A yawning gap between European and US benchmark crudes that has persisted for months is about to narrow, at least until Canadian wildfires are doused.
What links forest fires in northern Alberta to crude prices in London and New York?
The answer is the Cushing, Oklahoma, tank farm: the delivery point for crude traded in New York.
Yesterday both the US benchmark West Texas Intermediate (WTI) and North Sea Brent crudes rebounded from three-month lows after crude inventories at Cushing unexpectedly fell by 1.5 million barrels, the biggest weekly drop for nearly a year.

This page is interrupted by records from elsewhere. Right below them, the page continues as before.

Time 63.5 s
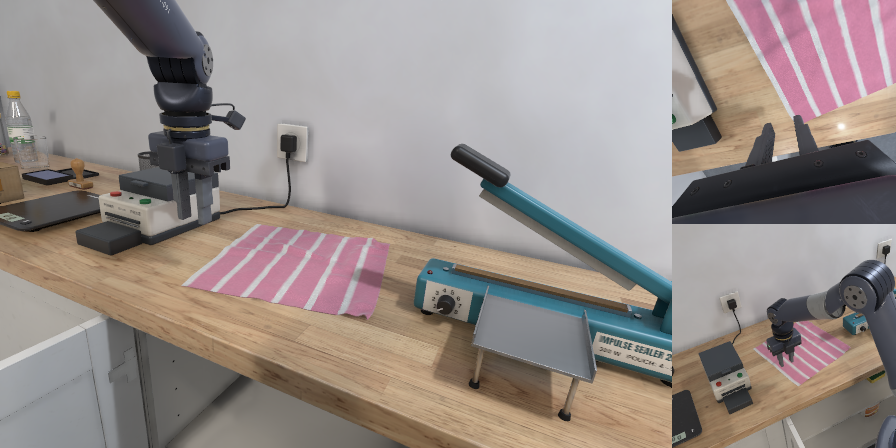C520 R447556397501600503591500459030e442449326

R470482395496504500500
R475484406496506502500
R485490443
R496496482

Crude for June delivery rose 2 per cent to US$98.80 a barrel in New York, while the comparable Brent contract climbed 1.5 per cent to $111.67 in London.
That pushed the Brent-WTI spread below $13, down from a record $19.54 in February, which occurred as political turmoil spread across the Middle East and North Africa (Mena) region and Cushing stockpiles swelled.
Last year Brent averaged just 76 cents a barrel more than WTI.
The European benchmark crude has historically traded at a discount of about $2 a barrel to its US counterpart.
WTI's relatively muted response to unrest in the Mena region was because of Cushing's land-locked location. These days, its tanks are mainly filled by crude extracted from Canada's oil sands.
Canadian oil ouput has been climbing steadily as US demand has stagnated, and the excess has piled up at Cushing. It has nowhere else to go: a proposed pipeline link to refineries on the US Gulf coast is on hold because of heightened local concerns about oil spills.
But now fires described as "viciously out of control" in Canada's main oil-producing region are forcing oil companies to halt production and evacuate staff. The affected area overlaps the oil-sands belt. Royal Dutch Shell yesterday shut down two oil-sands projects.
Several other big operators have also halted or slowed output, and at least one oil pipeline from the region has been closed.
That means less crude flowing into Cushing and less to stop WTI from matching Brent.